Hello gays,
I am facing a problem deployed 2 ml models on OAK-PEO device with high resolution (4k).

I need to switch the model based on the trigger however, the resolution back to 1024*1024 which change the field of view of detection.
any suggestion how I can solve that?
1) is changing the color camera node with camera node could solve the problem?

2) do I need to create a pipeline and load the selected model every time the trigger fire?
please any ideas are appreciated.

PS: I can run 3 models with res:1024 * 1024

and only one model with higher resolution.

    zeina
    I'd suggest you look through this guide on how to optimally set the input to NN so that FOV is kept.
    Letterbox and stretch are generally your best bet.

    zeina do I need to create a pipeline and load the selected model every time the trigger fire?
    please any ideas are appreciated.

    You only need to change the pipeline flow and send frame to another model instead of the current one - guide.

    Thanks,
    Jaka

    Thank you Jaka,
    I am already using letterbox. the problem is I collected images with 4k .. trained with nn with width and height 1024*1024

    so I don't have problem with input to nn.

    the problem is when I need to do the inference with 4k. I only be able to load 1 model because of memory limitation. but I need to deploy 2 models to use one of the models based on trigger.

    is there any way to work around the 4k inference and convert it to lower resolution but keep the same width and height?
    I really appreciate if there is any example showing swap models in the same oak device.

      zeina is there any way to work around the 4k inference and convert it to lower resolution but keep the same width and height?

      Same width and height means same resolution -> same computational requirements.

      • lower resolution of the model (can be done fast on yolo7 and 8)
        or
      • only use one model at a time (use script node to send frames accordingly)

      Also, what do you mean by memory limitation?
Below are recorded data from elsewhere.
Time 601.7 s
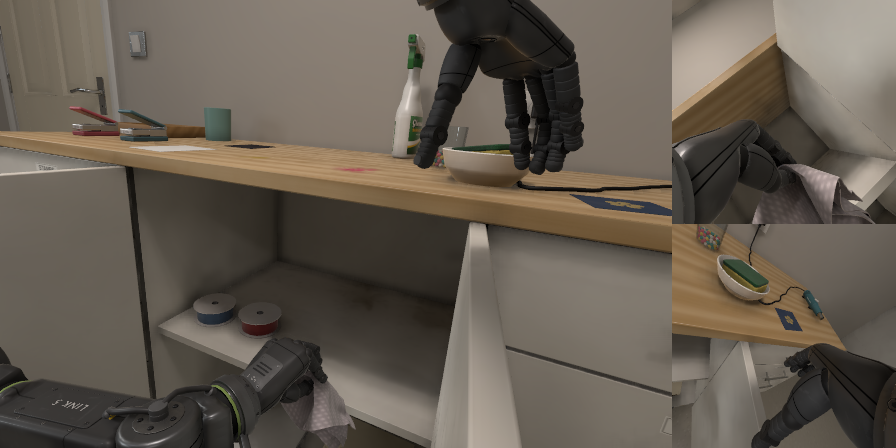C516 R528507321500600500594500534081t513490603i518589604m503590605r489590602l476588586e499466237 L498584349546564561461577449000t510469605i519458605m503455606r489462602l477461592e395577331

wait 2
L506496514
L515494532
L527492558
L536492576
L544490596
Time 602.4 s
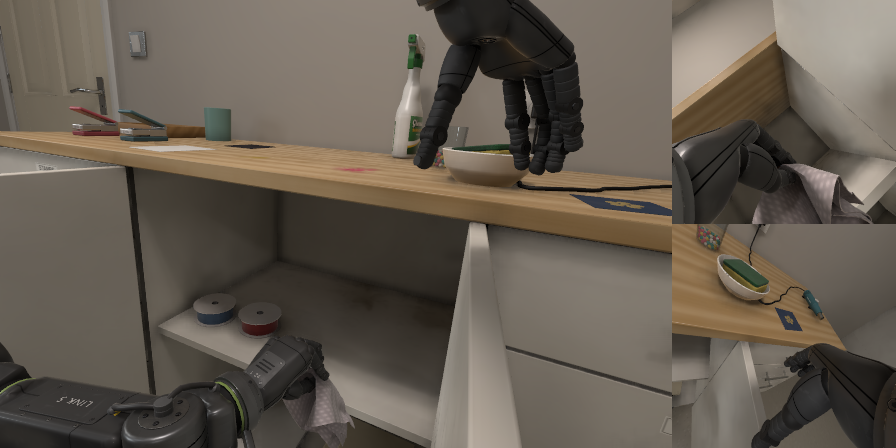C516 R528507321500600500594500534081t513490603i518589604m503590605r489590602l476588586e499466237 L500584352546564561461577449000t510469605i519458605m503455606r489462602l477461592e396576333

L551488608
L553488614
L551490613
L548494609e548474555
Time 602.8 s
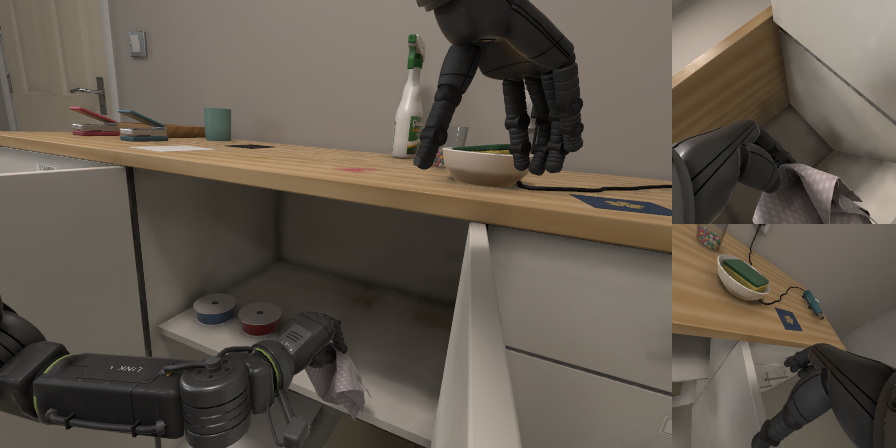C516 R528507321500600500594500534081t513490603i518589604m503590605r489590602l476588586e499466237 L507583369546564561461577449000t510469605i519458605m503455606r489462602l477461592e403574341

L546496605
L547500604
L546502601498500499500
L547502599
Do you get any errors or just low FPS?

      Thanks,
      Jaka

      7 days later

      Thanks @jakaskerl for your reply.
      I am trying to use script node in order to change the model path before to send it to yolo detection node.
      However, I didn't find good documentation regarding input and output to script. I f I need to listen to mqtt msg and based on that I need to forward the name of the model to next node. (nn node)
      I need input node and output node before and after script node.
      right now, this is my pipeline. I need to find way to forward the name of the model to nn.

        jakaskerl Why do you need that?

        I need to change the model on fly dynamically. loading more than one model with high resolution cause memory issue (not enough memory) to create for example 3 Yolo detection nodes. so, I am trying to use the same node however change the model path whenever I receive msg from MQTT.

          zeina
          In order to change the model without changing the pipeline flow (using Script node), the only way is to restart the pipeline.
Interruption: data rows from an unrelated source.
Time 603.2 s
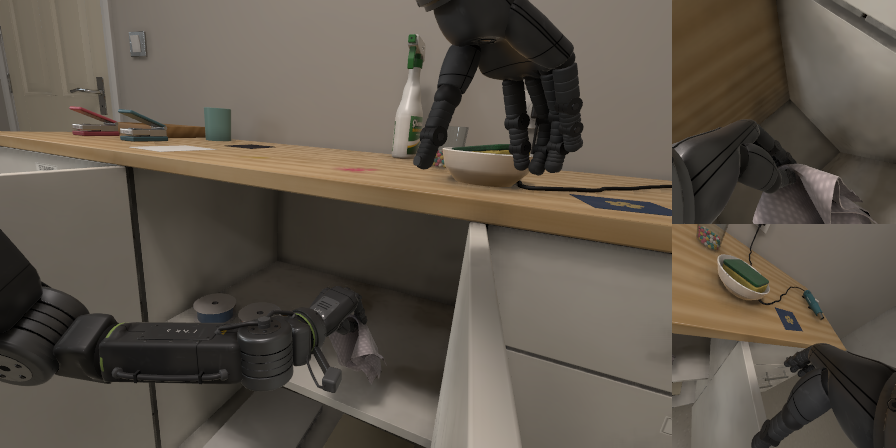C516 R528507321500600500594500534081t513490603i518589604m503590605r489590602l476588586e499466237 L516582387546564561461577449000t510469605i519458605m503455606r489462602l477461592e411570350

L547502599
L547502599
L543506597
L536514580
          Model path can only be changed before booting the device and not during runtime.

          Thanks,
          Jaka

          Thank you @jakaskerl to clarify this.
          In case I accept that the pipeline will be restarting. I am still not sure how I can forward the model path from scripting node to yolo node as the yolo only accept input as a frame.
          Could you have example for that?
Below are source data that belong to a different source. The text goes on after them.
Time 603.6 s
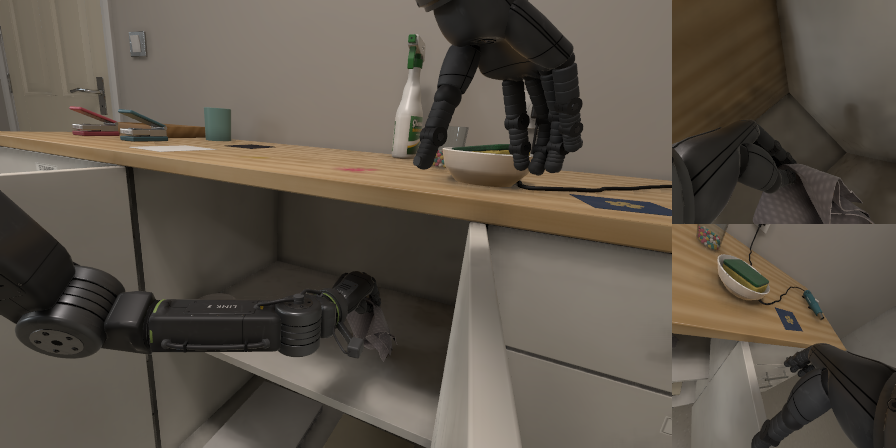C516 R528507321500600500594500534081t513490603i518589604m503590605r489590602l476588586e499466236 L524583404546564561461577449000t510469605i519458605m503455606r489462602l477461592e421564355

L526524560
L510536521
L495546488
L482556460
          Thanks again๐Ÿ™‚
          Zeina

            zeina
            This will not be done through depthai device.
            To change the model you would need to close the device device.close(), change the pipeline.setBlobPath() then restart the pipeline each time you receive a MQTT msg.

            Thanks
            Jaka

            @jakaskerl Do you think close the device and open it again too many times will affect the performance for oak device? I mean could shorten the life of the device.

            Thanks,
            Zeina

              zeina
              No, it should not affect the life of the device.

              Thanks,
              Jaka

              8 days later

              Hello again,
              I was able to switch the model after closing the device.
              However, for one of the models, I got this errors and warnings.. the device still open but taking more time to build the pipeline.
              could you explain what is that mean? and how I solve the error?

              Thanks,
              Zeina

                zeina
                What are the model parameters / size / architecture? Do you fully close the device before rerunning it or does it happen on single runs as well?

                Thanks,
                Jaka

                I am using tiny yolo4.
                before I change the model, I call device.close() then create another device and pipeline.
                I am able to change between 5 models. the error just shows for one model.